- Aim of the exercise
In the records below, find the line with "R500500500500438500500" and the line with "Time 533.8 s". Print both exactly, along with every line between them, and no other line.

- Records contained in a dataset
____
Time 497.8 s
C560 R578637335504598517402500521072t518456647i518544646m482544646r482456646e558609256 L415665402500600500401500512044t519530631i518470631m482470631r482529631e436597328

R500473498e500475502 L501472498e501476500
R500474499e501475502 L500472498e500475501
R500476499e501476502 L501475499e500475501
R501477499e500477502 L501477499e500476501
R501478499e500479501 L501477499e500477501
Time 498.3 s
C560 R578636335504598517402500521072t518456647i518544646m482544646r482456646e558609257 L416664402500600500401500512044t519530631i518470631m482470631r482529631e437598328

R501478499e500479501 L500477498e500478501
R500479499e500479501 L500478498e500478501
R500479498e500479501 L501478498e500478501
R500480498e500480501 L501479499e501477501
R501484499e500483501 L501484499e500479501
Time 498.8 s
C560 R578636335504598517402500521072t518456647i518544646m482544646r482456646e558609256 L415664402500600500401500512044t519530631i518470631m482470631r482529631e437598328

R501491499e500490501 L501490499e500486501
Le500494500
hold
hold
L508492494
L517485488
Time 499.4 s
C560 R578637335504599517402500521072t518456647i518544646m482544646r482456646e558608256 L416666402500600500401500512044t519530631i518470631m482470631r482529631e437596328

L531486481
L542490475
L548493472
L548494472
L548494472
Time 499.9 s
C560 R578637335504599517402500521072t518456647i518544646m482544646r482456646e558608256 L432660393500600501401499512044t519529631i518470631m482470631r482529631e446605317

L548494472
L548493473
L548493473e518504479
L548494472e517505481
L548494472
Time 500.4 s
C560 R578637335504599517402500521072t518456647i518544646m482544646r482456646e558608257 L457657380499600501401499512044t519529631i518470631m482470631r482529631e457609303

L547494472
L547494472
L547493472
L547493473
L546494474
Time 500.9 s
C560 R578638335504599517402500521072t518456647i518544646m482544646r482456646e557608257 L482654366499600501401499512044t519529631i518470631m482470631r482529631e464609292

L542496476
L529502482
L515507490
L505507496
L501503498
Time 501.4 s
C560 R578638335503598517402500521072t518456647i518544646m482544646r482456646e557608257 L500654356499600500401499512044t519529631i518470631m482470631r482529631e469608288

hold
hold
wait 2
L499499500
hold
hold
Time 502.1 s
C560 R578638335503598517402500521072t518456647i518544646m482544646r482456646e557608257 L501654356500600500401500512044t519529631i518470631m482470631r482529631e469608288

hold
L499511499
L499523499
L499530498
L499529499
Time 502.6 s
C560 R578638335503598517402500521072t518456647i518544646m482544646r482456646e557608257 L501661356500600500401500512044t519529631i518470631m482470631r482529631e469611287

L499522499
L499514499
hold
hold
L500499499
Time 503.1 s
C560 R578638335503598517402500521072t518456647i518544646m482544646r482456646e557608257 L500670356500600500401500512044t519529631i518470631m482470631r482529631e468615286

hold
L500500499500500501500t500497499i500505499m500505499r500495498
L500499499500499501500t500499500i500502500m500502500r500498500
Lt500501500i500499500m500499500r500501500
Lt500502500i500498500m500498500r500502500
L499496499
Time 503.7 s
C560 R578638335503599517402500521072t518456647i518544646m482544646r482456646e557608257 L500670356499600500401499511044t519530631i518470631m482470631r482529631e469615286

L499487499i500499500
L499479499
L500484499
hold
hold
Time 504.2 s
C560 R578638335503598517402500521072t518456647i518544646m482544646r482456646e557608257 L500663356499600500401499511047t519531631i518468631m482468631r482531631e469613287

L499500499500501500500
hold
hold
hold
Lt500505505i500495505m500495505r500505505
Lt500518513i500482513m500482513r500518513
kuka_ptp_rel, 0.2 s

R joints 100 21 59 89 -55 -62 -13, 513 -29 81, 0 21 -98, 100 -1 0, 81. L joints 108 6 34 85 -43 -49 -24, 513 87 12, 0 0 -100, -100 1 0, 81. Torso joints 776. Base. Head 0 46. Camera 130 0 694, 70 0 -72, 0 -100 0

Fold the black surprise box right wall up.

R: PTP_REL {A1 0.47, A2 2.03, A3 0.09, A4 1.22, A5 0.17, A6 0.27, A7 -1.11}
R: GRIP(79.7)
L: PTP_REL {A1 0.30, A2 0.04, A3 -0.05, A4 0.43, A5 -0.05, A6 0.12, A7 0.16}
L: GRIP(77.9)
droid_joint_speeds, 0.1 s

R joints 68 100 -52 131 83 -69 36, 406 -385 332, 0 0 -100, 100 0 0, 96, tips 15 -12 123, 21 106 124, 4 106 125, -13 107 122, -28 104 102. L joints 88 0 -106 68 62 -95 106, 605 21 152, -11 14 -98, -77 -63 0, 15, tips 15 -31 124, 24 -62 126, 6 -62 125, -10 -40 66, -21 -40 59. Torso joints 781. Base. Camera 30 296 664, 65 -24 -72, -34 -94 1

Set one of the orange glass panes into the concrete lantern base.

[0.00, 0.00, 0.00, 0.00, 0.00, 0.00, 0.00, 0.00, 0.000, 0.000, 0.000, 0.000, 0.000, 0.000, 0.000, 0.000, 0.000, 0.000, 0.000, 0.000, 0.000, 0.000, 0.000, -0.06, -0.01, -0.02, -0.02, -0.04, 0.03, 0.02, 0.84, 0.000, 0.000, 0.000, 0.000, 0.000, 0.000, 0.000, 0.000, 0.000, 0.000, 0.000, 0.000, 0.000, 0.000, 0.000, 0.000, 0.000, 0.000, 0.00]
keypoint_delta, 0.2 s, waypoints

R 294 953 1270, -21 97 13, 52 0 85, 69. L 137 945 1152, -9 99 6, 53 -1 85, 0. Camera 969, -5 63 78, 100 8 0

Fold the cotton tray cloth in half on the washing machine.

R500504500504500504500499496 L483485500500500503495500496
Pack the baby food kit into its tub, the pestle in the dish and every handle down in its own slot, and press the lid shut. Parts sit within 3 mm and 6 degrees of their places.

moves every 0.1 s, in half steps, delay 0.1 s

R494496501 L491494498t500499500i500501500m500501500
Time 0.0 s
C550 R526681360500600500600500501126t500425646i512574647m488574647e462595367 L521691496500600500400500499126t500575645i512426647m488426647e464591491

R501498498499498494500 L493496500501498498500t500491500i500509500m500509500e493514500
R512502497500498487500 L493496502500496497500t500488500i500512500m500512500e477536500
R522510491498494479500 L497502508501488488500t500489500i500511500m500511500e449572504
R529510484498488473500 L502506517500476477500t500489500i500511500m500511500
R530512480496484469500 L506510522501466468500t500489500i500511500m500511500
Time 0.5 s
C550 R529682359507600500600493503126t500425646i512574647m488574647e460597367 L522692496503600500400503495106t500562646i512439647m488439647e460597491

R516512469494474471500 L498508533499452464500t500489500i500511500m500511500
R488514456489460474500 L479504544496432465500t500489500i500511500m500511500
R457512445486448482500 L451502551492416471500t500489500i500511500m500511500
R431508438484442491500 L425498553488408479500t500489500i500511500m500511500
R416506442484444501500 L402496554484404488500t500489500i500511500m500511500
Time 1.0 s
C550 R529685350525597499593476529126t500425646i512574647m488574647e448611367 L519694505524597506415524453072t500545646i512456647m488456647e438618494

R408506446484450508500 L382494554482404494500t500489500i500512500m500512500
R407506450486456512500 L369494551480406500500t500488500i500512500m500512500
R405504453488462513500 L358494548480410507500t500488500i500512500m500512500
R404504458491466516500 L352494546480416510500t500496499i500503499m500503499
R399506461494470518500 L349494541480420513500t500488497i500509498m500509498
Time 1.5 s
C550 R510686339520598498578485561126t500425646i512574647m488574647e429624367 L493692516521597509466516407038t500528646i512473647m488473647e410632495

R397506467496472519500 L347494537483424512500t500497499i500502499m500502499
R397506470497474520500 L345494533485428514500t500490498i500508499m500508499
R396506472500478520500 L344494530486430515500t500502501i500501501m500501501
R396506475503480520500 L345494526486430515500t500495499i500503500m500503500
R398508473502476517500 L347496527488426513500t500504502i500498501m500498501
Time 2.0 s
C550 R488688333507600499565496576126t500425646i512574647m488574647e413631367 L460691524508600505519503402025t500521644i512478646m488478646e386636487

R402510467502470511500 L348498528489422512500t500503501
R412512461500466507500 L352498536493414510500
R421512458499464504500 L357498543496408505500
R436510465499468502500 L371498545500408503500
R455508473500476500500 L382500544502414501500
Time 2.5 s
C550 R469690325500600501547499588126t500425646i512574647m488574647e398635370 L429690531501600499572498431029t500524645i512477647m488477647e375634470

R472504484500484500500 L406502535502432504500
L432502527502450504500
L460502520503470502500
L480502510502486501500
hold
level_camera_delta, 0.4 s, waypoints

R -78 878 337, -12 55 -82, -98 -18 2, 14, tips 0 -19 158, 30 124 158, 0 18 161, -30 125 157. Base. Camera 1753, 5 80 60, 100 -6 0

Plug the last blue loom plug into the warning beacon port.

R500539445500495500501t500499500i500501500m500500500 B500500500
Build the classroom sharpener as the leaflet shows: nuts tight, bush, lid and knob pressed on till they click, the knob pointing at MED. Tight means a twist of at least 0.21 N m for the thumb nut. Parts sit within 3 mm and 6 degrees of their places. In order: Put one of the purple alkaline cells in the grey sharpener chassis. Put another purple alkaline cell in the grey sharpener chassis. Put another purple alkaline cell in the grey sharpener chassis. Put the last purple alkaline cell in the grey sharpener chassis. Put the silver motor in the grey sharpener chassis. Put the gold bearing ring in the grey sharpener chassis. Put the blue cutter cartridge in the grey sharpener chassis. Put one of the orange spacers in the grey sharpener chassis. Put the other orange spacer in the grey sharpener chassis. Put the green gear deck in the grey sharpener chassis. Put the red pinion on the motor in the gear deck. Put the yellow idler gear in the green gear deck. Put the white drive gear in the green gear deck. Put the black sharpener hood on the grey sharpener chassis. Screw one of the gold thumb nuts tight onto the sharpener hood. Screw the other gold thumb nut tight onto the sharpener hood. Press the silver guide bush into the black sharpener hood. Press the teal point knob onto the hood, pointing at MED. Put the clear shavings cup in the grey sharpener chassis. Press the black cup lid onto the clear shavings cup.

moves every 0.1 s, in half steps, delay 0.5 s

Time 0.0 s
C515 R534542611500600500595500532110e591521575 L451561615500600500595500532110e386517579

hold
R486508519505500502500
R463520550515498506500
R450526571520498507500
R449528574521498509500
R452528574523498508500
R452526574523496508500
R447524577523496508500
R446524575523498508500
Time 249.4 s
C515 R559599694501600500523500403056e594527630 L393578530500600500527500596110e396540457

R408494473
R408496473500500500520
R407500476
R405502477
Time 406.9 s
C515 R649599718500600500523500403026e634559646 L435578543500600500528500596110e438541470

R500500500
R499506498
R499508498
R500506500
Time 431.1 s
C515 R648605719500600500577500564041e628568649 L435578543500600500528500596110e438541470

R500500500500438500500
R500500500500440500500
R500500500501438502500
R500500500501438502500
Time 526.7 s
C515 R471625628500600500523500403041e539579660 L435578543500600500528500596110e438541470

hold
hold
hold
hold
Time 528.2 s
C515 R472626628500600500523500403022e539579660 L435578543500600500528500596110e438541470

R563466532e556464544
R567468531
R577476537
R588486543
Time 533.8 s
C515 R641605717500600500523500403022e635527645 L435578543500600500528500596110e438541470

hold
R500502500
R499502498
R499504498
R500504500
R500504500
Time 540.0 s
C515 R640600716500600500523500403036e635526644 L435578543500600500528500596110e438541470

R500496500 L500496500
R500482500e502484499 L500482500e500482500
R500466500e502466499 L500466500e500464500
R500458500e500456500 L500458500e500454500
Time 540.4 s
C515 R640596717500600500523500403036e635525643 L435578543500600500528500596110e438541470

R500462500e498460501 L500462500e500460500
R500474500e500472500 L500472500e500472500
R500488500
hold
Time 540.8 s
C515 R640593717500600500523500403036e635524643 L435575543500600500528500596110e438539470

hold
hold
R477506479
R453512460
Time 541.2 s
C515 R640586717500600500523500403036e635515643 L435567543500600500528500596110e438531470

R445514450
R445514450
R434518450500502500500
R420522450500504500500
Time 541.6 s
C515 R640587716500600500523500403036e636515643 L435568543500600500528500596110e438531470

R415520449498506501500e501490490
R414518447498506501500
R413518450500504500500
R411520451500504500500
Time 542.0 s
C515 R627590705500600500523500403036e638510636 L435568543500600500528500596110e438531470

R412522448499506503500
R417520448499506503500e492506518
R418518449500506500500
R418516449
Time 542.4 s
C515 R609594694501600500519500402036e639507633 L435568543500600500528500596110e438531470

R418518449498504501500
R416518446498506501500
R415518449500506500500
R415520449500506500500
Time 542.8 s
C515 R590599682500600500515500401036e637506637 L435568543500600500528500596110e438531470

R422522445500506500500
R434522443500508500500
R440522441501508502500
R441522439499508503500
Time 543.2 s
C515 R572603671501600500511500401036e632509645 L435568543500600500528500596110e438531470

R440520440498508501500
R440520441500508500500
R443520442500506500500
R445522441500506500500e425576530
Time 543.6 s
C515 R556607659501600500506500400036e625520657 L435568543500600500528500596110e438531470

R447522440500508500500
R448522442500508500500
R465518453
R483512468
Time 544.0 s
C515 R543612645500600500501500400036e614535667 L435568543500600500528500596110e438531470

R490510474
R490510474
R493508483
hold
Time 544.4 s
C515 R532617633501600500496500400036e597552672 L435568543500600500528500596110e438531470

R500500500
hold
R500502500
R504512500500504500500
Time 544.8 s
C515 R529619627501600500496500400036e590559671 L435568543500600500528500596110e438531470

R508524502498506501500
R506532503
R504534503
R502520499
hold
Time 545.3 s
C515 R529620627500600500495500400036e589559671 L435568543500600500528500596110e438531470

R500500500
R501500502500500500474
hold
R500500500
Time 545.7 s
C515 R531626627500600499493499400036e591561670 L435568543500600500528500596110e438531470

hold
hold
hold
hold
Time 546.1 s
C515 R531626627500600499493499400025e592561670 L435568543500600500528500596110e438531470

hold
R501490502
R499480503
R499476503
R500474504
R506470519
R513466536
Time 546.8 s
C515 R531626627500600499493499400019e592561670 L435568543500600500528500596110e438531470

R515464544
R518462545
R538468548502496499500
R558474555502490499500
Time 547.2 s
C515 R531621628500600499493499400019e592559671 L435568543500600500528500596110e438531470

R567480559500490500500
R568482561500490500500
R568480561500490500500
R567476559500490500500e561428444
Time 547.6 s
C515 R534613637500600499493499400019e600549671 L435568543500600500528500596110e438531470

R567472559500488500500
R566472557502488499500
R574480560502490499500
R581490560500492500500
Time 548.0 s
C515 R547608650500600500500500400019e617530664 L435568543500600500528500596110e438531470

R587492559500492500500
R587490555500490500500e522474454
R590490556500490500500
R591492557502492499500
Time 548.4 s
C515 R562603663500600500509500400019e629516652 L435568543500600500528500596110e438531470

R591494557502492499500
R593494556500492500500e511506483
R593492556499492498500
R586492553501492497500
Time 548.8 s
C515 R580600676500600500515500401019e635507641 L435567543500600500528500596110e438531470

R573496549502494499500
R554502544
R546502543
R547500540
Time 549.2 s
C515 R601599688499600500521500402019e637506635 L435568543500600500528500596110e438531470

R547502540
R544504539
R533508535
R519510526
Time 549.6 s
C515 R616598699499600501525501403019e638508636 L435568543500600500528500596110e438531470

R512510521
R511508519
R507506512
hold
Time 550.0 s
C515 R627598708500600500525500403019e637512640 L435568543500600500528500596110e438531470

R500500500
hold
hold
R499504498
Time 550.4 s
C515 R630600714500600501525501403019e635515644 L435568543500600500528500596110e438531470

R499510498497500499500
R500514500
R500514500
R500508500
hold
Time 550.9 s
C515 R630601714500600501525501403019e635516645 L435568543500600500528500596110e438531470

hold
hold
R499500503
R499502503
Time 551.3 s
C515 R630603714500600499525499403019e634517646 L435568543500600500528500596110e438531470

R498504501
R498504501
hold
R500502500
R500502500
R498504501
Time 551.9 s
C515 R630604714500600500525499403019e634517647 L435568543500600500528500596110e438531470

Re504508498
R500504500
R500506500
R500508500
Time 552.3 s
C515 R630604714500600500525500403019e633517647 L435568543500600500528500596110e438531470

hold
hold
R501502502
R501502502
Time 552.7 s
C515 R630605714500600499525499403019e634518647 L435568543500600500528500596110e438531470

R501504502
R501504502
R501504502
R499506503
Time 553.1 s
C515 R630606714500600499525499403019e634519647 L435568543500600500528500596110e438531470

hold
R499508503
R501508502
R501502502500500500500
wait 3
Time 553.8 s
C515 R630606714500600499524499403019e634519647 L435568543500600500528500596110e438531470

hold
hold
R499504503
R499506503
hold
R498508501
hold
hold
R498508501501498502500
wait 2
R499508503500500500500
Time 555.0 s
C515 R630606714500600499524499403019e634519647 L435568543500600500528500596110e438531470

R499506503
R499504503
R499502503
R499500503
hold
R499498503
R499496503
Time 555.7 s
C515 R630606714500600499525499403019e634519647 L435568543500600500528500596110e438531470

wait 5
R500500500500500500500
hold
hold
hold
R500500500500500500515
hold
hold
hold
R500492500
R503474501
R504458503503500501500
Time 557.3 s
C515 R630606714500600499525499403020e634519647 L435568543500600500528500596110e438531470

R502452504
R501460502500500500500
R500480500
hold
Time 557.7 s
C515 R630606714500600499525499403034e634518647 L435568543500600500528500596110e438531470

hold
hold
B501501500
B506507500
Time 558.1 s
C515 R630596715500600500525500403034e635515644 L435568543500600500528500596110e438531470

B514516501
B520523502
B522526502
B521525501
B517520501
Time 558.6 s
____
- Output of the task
R500500500500438500500
R500500500500440500500
R500500500501438502500
R500500500501438502500
Time 526.7 s
C515 R471625628500600500523500403041e539579660 L435578543500600500528500596110e438541470

hold
hold
hold
hold
Time 528.2 s
C515 R472626628500600500523500403022e539579660 L435578543500600500528500596110e438541470

R563466532e556464544
R567468531
R577476537
R588486543
Time 533.8 s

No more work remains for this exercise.